Reentry Neural Systems Proposed for Safe, Self-Preserving AGI Architecture

Current neural networks, primarily feedforward architectures, are limited in their capacity for self-reference and intrinsic safety. This new research proposes a radical departure, outlining a comprehensive architectural design for Artificial General Intelligence (AGI) that centers on a closed reentry loop, termed the D-I cycle. This design aims to overcome the limitations of existing models by fostering self-awareness and inherent safety. Unlike feedforward networks, which are acyclic, the proposed architecture incorporates a structural cycle with self-sustaining amplification.
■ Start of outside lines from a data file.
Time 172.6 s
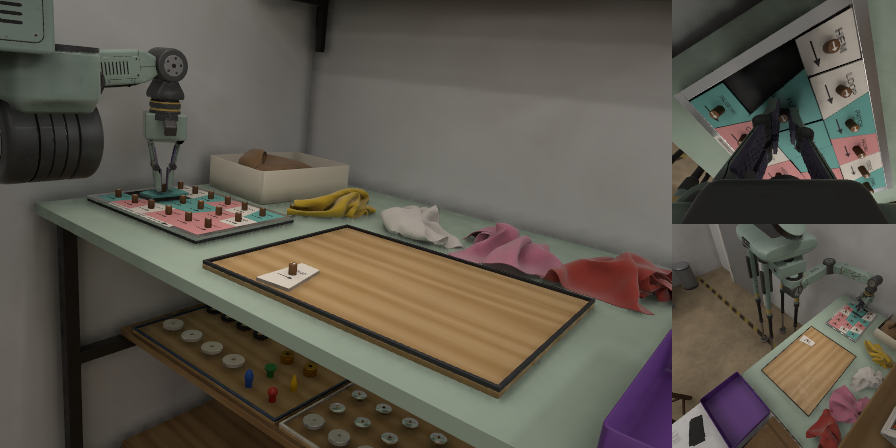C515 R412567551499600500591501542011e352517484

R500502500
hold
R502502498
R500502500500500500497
This mathematical property is claimed to guarantee the emergence of a self-model, instrumental self-preservation, and the development of unprogrammed, goal-directed behaviors within the AGI. A key feature is that the agent's goals are encoded as a non-textual D-vector directly within the architecture, making them resistant to external manipulation like prompt injection. The paper also introduces the S-measure, a computationally efficient alternative to Tononi's Phi, with a machine-verified proof that S>0 indicates positive integrated information. It provides full Python/NumPy implementations, discusses industrial scaling via Kafka and Docker, categorizes AI evolution, and presents various future reentry architectures. The authors assert this architecture is deployable now, offering a topologically protected, safe-by-design approach to AGI, backed by eight falsifiable predictions and machine-verified formal proofs.